In order to help clean up the legal profession, Adam Kilgore of the Mississippi Bar will be giving away free, round-trip plane tickets to the North Pole where they keep their bar complaint forms (which are NOT available online). If you don't want to go to the North Pole, you can enjoy Brant Brantley's (of the Mississippi Commission on Judicial Performance) free guided tours of the quicksand field over by High Street where all complaints against judges disappear. If for some reason you are unable to control yourself, never fear; Judge Houston Patton will operate his jail where no lawyers are needed or allowed as you just sit there for minutes... hours.... months...years until he decides he is tired of you sitting in his jail. Do not think Judge Patton is a bad judge however as he plans to serve free Mad Dog 20/20 to all inmates.

Trollfest '09 is a pet-friendly event as well. Feel free to bring your dog with you and do not worry if your pet gets hungry, as employees of the Jackson Zoo will be on hand to provide some of their animals as food when it gets to be feeding time for your little loved one.

Relax at the Fox News Tent. Since there are only three blonde reporters in Jackson (being blonde is a requirement for working at Fox News), Megan and Kathryn from WAPT and Wendy from WLBT will be on loan to Fox. To gain admittance to the VIP section, bring either your Republican Party ID card or a Rebel Flag. Bringing both and a torn-up Obama yard sign will entitle you to free drinks served by Megan, Wendy, and Kathryn. Get your tickets now. Since this is an event for trolls, no ID is required. Just bring the hate. Bring the family, Trollfest '09 is for EVERYONE!!!

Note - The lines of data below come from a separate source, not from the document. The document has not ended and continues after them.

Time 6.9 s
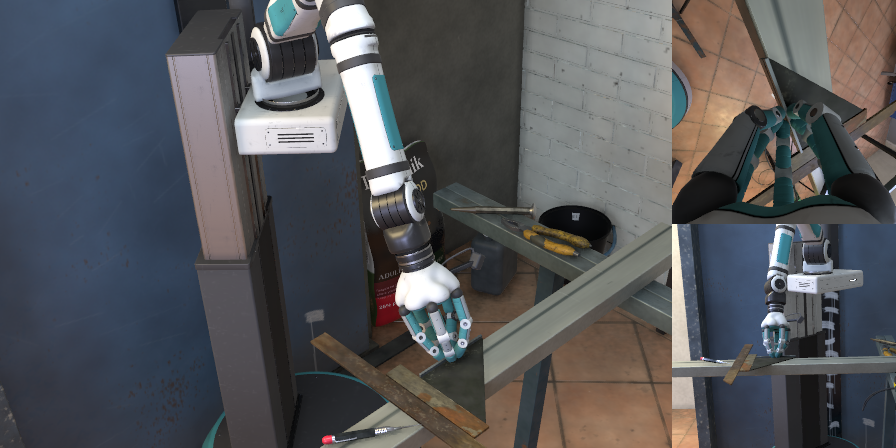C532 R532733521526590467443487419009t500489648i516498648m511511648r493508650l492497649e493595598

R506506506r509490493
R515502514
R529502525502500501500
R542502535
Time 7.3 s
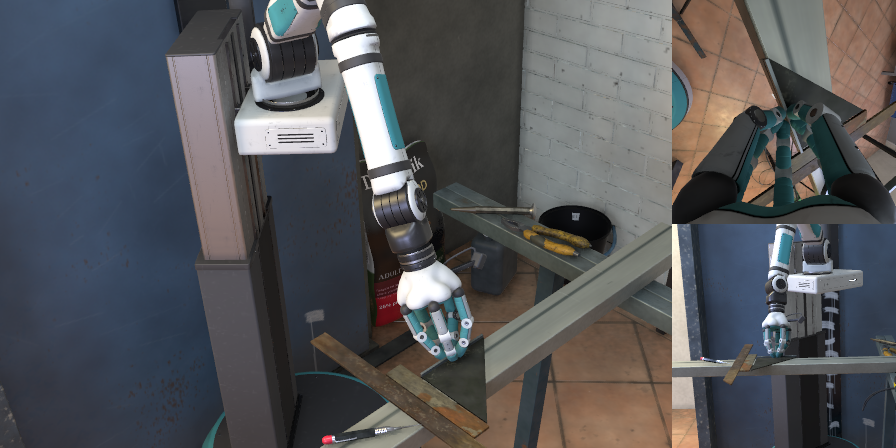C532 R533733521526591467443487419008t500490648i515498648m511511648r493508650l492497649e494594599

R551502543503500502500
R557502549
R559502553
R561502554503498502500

This is definitely a Beaver production.


Note: Security provided by INS.

Trollfest '07

Jackson Jambalaya is the home of Trollfest '07. Catch this great event which promises to leave NE Jackson & Fondren in flames. Sonjay Poontang and his band headline the night with a special steel cage, no time limit "loser must leave town" bout between Alan Lange and "Big Cat"Donna Ladd following afterwards. Kamikaze will perform his new song F*** Bush, he's still a _____. Did I mention there was no referee? Dr. Heddy Matthias and Lori Gregory will face off in the undercard dueling with dangling participles and other um, devices. Robbie Bell will perform Her two latest songs: My Best Friends are in the Media and Mama's, Don't Let Your Babies Grow up to be George Bell. Sid Salter of The Clarion-Ledger will host "Pin the Tail on the Trial Lawyer", sponsored by State Farm.

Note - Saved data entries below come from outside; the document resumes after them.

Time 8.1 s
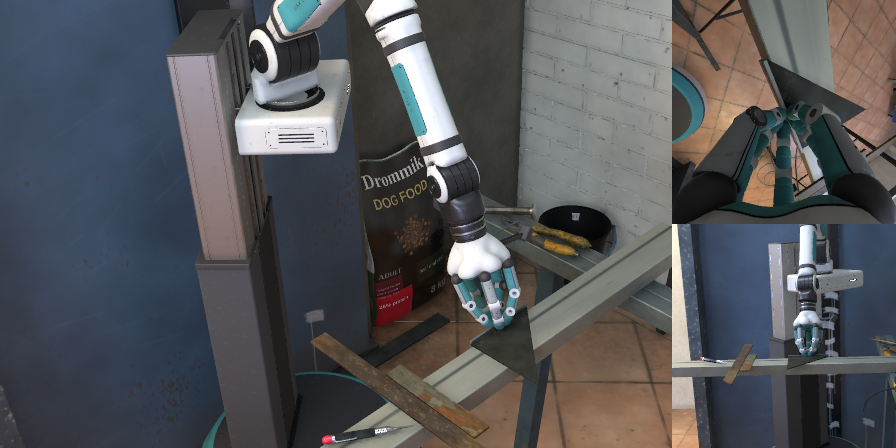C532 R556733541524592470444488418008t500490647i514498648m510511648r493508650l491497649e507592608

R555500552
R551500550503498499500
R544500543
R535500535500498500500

There will be a hugging booth where in exchange for your young son, Frank Melton will give you a loooong hug. Trollfest will have a dunking booth where Muhammed the terrorist will curse you to Allah as you try to hit a target that will drop him into a vat of pig grease. However, in the true spirit of Separate But Equal, Don Imus and someone from NE Jackson will also sit in the dunking booth for an equal amount of time. Tom Head will give a reading for two hours on why he can't figure out who the hell he is. Cliff Cargill will give lessons with his .80 caliber desert eagle, using Frank Melton photos as targets. Tackleberry will be on hand for an autograph session. KIM Waaaaaade will be passing out free titles and deeds to crackhouses formerly owned by The Wood Street Players.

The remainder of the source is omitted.